Denn Mose hatte mit der Eroberung Jerusalems nun wirklich nichts zu tun.

Gruß - Rolf

Hi Rolf,

„Melchisedek“ kann Folgendes bedeuten:
‚König ist (der Gott) Sedek‘
oder
‚(der Gott) Melek ist gerecht‘

Die zweite Möglichkeit - die wahrscheinlichere …

Dem möchte ich widersprechen:
Mäläk _war nämlich ein phönizischer Gott, mit dem dieser (vermutliche, aber auf jeden Fall nicht-israelitische) Priesterkönig sicher nichts zu tun hatte.

Die Deutung des Namens מלכי־צדק (malki-zädäq_
) als „mein König ist Zädäk“ ist allein daher schon näherliegend, als es zu dieser Zeit einen kanaanäischen Gott (der Gerechtigkeit) namens Zadok tatsächlich gab.

Gruß

Metapher

Mandäer (offtopic)
Hi Rolf,

In den Gruppen der Nazoräer und der Mandäer sind ja offenbar
Teile seines Jüngerkreises aufgegangen.

Die Nazoräer sind die Mandäer. Ihre Selbstbezeichnung war mandaje und nassoraje. Daß sie etwas mit den Johannesschülern zu tun hatten ist ein Gerücht, das durch Missionare des 17. Jhdts aufkam, die die Leute „Johannesjünger“ nannten, weil sie vermutlich die arabische Bezeichnung für Christen: nassara mit nassoraje verwechselten.

Gruß

Metapher

2 „Gefällt mir“

Hallo Rolf,

auf die Gefahr hin, dass der Moderator wieder streicht, will ich Dir aus Lorber eine Szene in 4 Versen bringen, die zeigt, dass Melchisedek Gott ist!

[HGt.03_361,03] Darauf legte der Herr Seine rechte Hand auf das Haupt Noahs und segnete ihn und somit sein ganzes Haus.

[HGt.03_362,12] Ich aber will dir nun noch ein Ding offenbaren: Siehe, da es Mir nun wohlgefällt auf dieser Erde, so will Ich Mir als ein wahrer Fürst der Fürsten, Herr der Herren und König der Könige eine Wohnstätte errichten auf dieser Erde!

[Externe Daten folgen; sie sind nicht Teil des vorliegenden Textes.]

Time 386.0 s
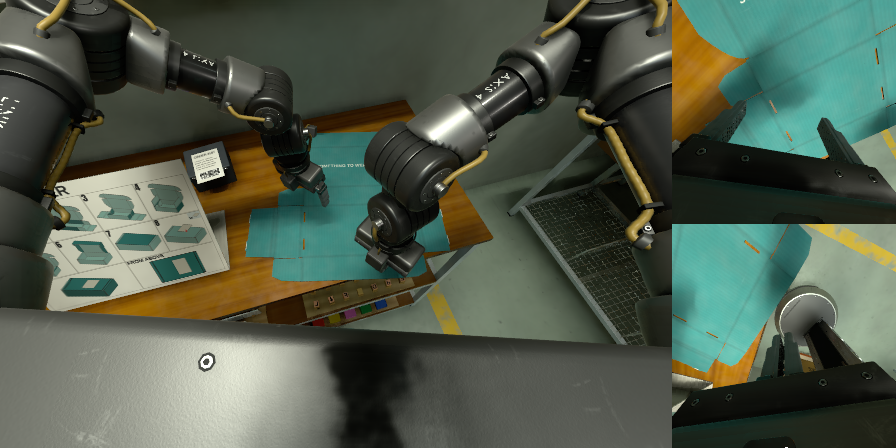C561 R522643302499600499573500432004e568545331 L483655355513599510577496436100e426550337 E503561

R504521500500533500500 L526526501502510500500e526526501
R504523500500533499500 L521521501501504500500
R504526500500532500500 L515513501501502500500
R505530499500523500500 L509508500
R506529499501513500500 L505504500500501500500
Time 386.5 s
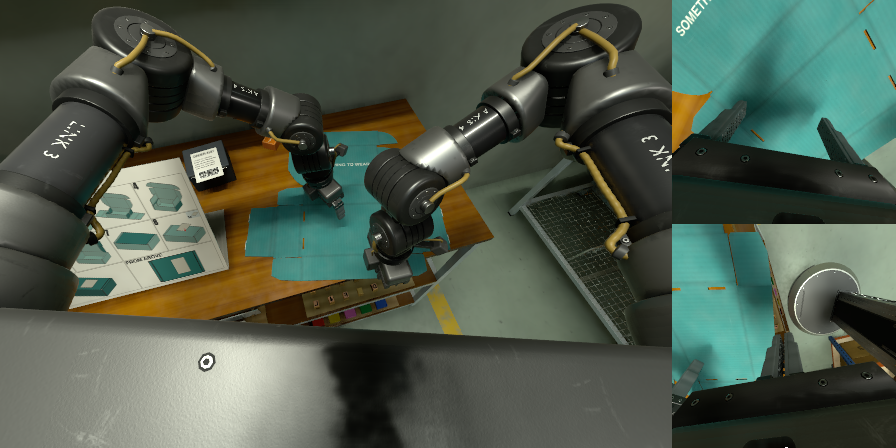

Unweit von hier werde Ich Mir eine Stadt erbauen und werde wohnen in derselben bis zur großen Zeit der Zeiten, alswann Ich Selbst [als Jesus] im Fleische wandeln werde unter Meinen rechten Kindern!
[HGt.03_362,14] Wann Ich zu deinen Vätern kam, da ward Ich wieder unsichtbar; aber du sollst Mich nun auf Meinen Füßen über den Boden der Erde wie einen Menschen von dannen ziehen sehen gegen Abend hinauf in ein Land, das da Kanaan (gesegnetes Land) heißen soll!
[HGt.03_362,15] Du wirst es erreichen in siebzehn Tagereisen! Allda werde Ich Mir eine Stadt erbauen; diese sollst du und alle deine Nachkommen ,Salem‘ heißen! Mein Name aber als des Fürsten der Fürsten, Herrn der Herren und Königs der Könige wird sein ,Melchisedek‘, ein Ältester (Priester) von Ewigkeit!

Ist das nicht eine interessante Erklärung?

Herzliche Grüße
Helmut

PS: Wenn Du willst, kann ich Dir einen größeren und zusammenhängenden Ausschnitt schicken.